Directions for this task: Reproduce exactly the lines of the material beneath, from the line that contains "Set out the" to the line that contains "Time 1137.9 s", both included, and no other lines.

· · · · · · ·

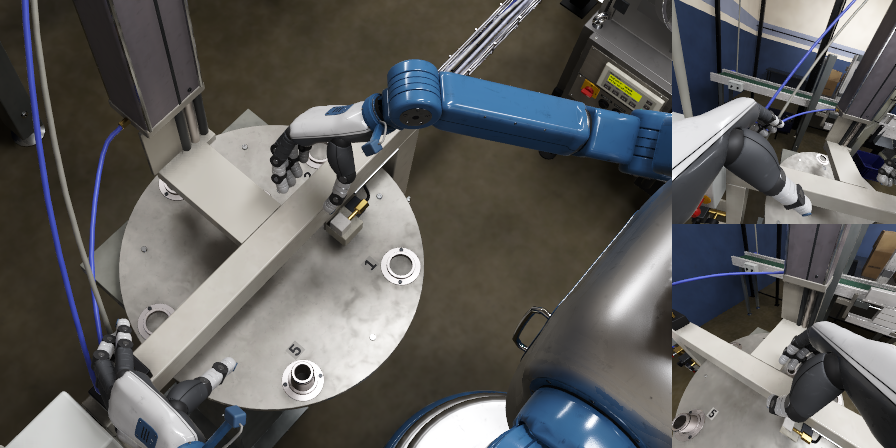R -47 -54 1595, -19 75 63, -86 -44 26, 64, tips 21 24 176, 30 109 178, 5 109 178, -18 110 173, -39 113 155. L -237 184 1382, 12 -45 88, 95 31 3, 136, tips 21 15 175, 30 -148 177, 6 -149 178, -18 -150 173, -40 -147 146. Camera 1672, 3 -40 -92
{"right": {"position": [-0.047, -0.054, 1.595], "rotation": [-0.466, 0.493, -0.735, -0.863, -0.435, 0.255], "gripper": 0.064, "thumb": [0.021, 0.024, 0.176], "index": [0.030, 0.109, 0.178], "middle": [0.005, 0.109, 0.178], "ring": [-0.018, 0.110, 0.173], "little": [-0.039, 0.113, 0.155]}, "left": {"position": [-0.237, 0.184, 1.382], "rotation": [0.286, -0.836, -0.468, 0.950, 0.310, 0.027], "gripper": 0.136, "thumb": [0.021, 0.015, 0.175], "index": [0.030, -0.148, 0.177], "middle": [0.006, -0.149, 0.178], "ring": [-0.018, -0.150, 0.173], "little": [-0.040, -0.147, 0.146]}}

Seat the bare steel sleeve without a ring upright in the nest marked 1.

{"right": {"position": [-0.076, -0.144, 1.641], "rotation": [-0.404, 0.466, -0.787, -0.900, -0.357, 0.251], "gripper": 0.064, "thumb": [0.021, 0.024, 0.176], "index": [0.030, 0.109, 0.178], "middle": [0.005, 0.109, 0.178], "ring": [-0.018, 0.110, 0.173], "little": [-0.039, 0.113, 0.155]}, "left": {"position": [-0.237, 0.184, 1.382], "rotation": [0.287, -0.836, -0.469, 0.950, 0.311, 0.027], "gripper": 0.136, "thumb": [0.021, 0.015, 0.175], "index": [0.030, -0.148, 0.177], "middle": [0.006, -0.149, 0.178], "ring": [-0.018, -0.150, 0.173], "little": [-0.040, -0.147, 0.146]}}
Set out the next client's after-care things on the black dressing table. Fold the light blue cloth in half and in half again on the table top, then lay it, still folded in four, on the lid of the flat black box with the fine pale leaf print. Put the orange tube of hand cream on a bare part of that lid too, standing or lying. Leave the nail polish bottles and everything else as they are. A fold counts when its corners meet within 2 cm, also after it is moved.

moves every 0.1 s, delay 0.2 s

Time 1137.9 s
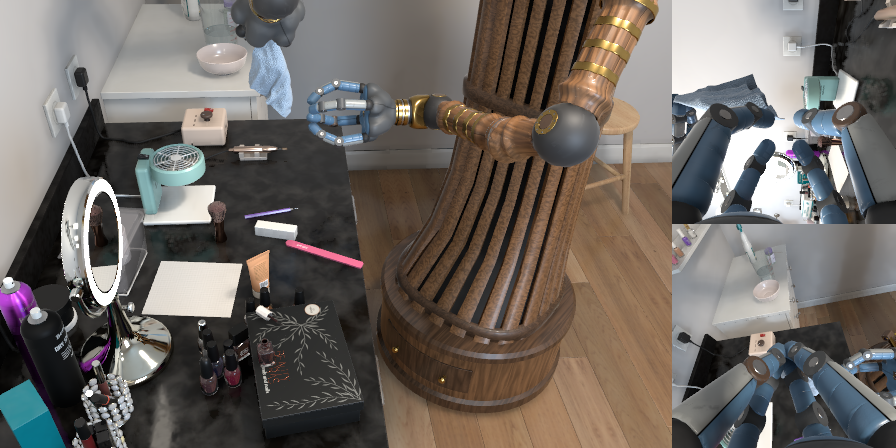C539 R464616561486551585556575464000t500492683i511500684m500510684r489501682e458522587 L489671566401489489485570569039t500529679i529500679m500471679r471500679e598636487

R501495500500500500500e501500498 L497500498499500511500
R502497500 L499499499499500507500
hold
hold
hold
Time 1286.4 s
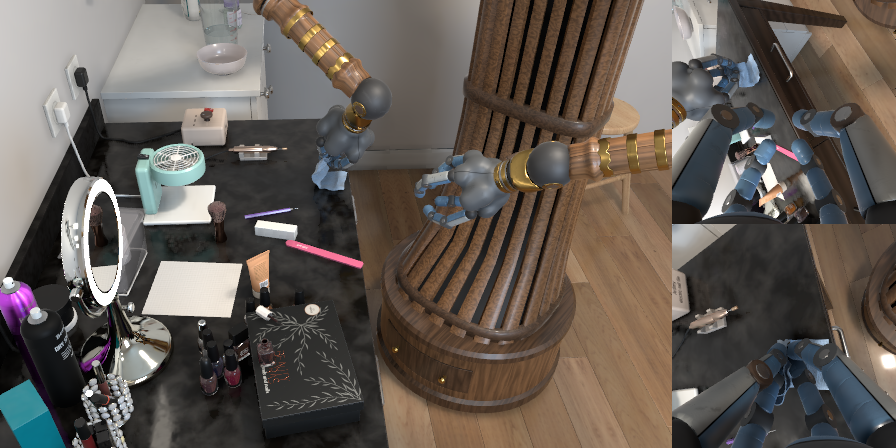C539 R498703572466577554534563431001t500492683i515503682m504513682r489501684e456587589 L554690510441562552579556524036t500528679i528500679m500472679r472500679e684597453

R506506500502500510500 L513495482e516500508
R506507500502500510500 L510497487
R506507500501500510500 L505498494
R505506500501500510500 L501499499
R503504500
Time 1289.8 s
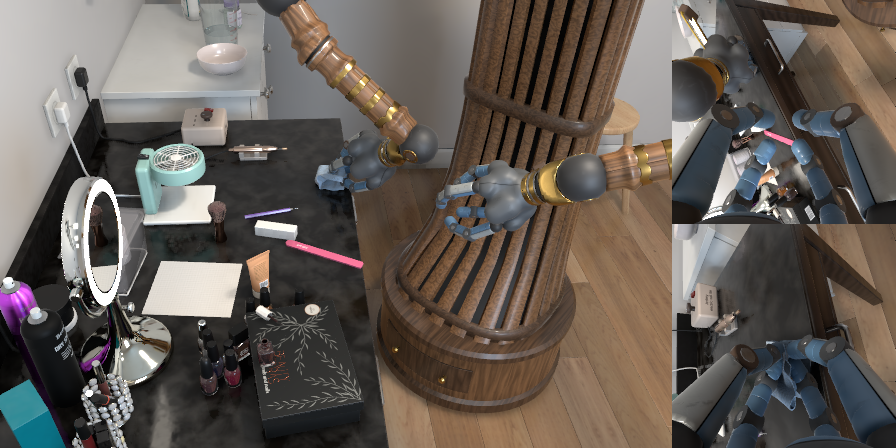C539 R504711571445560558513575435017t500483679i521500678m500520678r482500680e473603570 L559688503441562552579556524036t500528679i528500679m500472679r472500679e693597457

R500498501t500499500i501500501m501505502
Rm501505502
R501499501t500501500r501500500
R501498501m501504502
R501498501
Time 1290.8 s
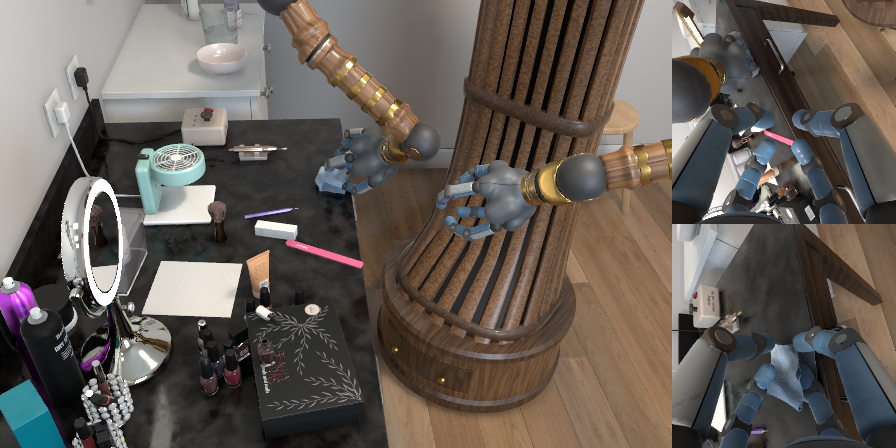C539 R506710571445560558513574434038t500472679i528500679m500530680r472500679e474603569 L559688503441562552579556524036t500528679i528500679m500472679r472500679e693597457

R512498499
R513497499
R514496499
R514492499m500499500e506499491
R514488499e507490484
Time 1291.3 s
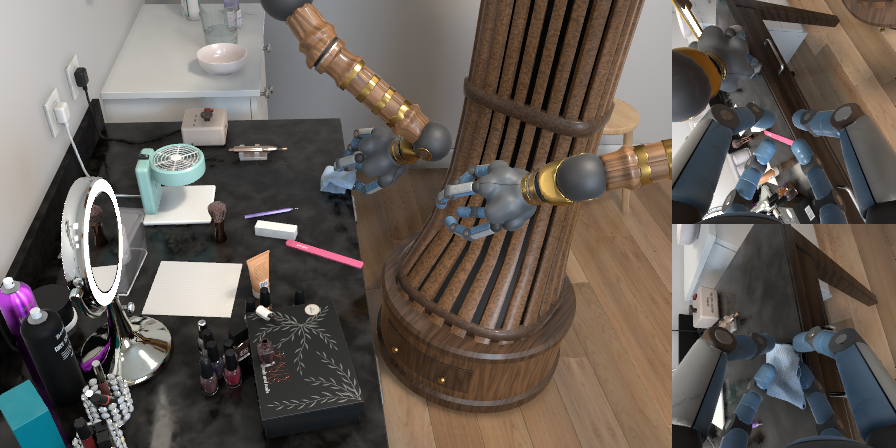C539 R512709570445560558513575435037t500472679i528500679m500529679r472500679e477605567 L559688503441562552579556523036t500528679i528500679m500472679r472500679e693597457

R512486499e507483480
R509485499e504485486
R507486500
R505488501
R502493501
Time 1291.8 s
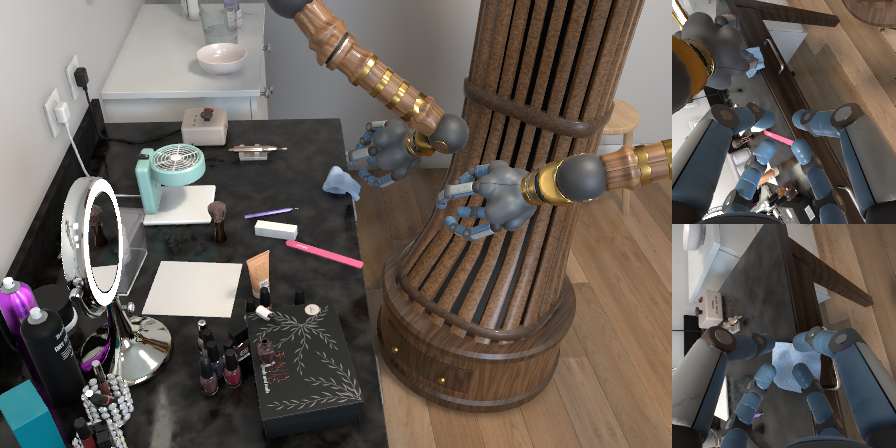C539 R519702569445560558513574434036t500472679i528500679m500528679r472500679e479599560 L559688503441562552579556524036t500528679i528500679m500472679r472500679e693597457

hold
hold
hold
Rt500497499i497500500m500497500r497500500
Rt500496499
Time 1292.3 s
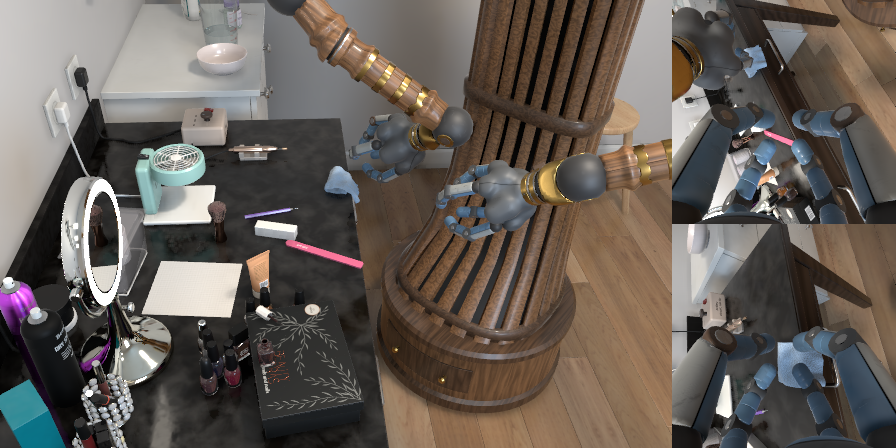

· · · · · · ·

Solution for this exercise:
Set out the next client's after-care things on the black dressing table. Fold the light blue cloth in half and in half again on the table top, then lay it, still folded in four, on the lid of the flat black box with the fine pale leaf print. Put the orange tube of hand cream on a bare part of that lid too, standing or lying. Leave the nail polish bottles and everything else as they are. A fold counts when its corners meet within 2 cm, also after it is moved.

moves every 0.1 s, delay 0.2 s

Time 1137.9 s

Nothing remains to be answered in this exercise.